From the application developer's perspective, however, RTP is not part of the transport layer but instead part of the application layer. This is because the developer must integrate RTP into the application. Specifically, for the sender side of the application, the developer must write application code that creates the RTP encapsulating packets. The application then sends the RTP packets into a UDP socket interface. Similarly, at the receiver side of the application, RTP packets enter the application through a UDP socket interface. The developer therefore must write code into the application that extracts the media chunks from the RTP packets. This is illustrated in Figure 6.10.

Figure 6.10: From a developer's perspective, RTP is part of the application layer

As an example, consider the use of RTP to transport voice. Suppose the voice source is PCM encoded (that is, sampled, quantized, and digitized) at 64 Kbps. Further suppose that the application collects the encoded data in 20 msec chunks, that is, 160 bytes in a chunk. The application precedes each chunk of the audio data with an RTP header that includes the type of audio encoding, a sequence number, and a timestamp. The audio chunk along with the RTP header form the RTP packet. The RTP packet is then sent into the UDP socket interface. At the receiver side, the application receives the RTP packet from its socket interface. The application extracts the audio chunk from the RTP packet, and uses the header fields of the RTP packet to properly decode and playback the audio chunk.

If an application incorporates RTP--instead of a proprietary scheme to provide payload type, sequence numbers, or timestamps--then the application will more easily interoperate with other networked multimedia applications. For example, if two different companies develop Internet phone software and they both incorporate RTP into their product, there may be some hope that a user using one of the Internet phone products will be able to communicate with a user using the other Internet phone product. At the end of this section we'll see that RTP has been incorporated into an important part of an Internet telephony standard.
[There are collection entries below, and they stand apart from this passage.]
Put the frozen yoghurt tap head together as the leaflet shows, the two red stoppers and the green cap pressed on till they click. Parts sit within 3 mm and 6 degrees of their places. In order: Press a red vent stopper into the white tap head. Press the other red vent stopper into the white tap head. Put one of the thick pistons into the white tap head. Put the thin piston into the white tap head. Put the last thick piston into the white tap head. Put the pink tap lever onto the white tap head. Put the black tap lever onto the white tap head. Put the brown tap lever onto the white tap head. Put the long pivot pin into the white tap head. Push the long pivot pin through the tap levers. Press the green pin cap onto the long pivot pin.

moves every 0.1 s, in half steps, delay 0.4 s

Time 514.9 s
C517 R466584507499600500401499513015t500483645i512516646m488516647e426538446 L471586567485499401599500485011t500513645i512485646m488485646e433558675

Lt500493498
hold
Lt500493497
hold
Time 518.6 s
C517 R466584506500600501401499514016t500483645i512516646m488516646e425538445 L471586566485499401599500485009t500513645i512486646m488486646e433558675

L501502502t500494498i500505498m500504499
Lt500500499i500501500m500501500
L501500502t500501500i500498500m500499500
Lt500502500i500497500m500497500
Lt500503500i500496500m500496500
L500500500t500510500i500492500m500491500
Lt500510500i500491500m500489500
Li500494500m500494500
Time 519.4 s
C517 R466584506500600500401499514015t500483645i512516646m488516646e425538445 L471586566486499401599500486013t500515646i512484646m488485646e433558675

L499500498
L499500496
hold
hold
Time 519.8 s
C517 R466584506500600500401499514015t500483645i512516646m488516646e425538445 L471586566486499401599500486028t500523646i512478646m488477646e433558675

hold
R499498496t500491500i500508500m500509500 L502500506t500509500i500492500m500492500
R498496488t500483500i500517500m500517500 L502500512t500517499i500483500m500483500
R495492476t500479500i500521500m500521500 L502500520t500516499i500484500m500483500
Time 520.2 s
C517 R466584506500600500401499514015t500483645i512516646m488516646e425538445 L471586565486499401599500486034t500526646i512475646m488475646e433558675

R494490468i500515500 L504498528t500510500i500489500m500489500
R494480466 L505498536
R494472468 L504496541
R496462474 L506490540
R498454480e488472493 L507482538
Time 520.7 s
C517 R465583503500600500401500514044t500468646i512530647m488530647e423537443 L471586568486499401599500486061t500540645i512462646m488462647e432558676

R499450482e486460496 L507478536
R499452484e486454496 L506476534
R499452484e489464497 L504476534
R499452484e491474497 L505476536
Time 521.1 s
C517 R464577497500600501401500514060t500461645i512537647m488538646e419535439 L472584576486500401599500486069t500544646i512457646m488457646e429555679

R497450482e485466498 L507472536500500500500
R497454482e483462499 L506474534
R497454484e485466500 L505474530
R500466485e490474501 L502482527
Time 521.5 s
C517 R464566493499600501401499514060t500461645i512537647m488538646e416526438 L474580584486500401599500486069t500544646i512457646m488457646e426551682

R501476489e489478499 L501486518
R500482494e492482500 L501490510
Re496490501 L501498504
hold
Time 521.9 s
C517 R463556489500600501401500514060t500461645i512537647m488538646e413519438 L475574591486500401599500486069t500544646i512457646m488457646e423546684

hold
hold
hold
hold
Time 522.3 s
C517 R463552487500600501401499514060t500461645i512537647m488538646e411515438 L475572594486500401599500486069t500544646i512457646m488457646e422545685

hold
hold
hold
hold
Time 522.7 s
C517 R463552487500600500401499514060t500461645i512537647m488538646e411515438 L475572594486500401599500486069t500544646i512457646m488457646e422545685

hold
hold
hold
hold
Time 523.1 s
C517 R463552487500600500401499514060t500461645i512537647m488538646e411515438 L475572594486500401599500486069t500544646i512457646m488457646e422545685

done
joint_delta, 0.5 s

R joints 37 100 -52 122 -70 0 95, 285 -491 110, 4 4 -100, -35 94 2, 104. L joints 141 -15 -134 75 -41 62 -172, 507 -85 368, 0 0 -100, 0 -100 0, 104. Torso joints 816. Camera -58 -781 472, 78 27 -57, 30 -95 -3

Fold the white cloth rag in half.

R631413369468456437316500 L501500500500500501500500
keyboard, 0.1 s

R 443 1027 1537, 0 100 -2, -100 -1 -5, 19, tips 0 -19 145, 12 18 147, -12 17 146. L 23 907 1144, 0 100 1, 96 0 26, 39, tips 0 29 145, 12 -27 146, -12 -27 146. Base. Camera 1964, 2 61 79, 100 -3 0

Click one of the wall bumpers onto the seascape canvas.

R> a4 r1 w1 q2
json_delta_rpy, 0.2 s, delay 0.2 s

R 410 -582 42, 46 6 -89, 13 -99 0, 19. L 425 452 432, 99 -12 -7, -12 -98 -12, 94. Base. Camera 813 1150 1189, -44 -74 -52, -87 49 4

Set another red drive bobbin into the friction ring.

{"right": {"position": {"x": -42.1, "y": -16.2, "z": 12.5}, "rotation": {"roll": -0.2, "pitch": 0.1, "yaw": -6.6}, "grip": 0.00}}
It should be emphasized that RTP in itself does not provide any mechanism to ensure timely delivery of data or provide other quality of service guarantees; it does not even guarantee delivery of packets or prevent out-of-order delivery of packets. Indeed, RTP encapsulation is only seen at the end systems. Routers do not distinguish between IP datagrams that carry RTP packets and IP datagrams that don't.

RTP allows each source (for example, a camera or a microphone) to be assigned its own independent RTP stream of packets. For example, for a videoconference between two participants, four RTP streams could be opened--two streams for transmitting the audio (one in each direction) and two streams for the video (again, one in each direction). However, many popular encoding techniques--including MPEG1 and MPEG2--bundle the audio and video into a single stream during the encoding process. When the audio and video are bundled by the encoder, then only one RTP stream is generated in each direction.

RTP packets are not limited to unicast applications. They can also be sent over one-to-many and many-to-many multicast trees. For a many-to-many multicast session, all of the session's senders and sources typically use the same multicast group for sending their RTP streams. RTP multicast streams belonging together, such as audio and video streams emanating from multiple senders in a videoconference application, belong to an RTP session.

6.4.2: RTP Packet Header Fields

As shown in Figure 6.11, the four main RTP packet header fields are the payload type, sequence number, timestamp, and the source identifier fields.

Figure 6.11: RTP header fields

The payload type field in the RTP packet is seven bits long. For an audio stream, the payload type field is used to indicate the type of audio encoding (for example, PCM, adaptive delta modulation, linear predictive encoding) that is being used. If a sender decides to change the encoding in the middle of a session, the sender can inform the receiver of the change through this payload type field. The sender may want to change the encoding in order to increase the audio quality or to decrease the RTP stream bit rate. Table 6.1 lists some of the audio payload types currently supported by RTP.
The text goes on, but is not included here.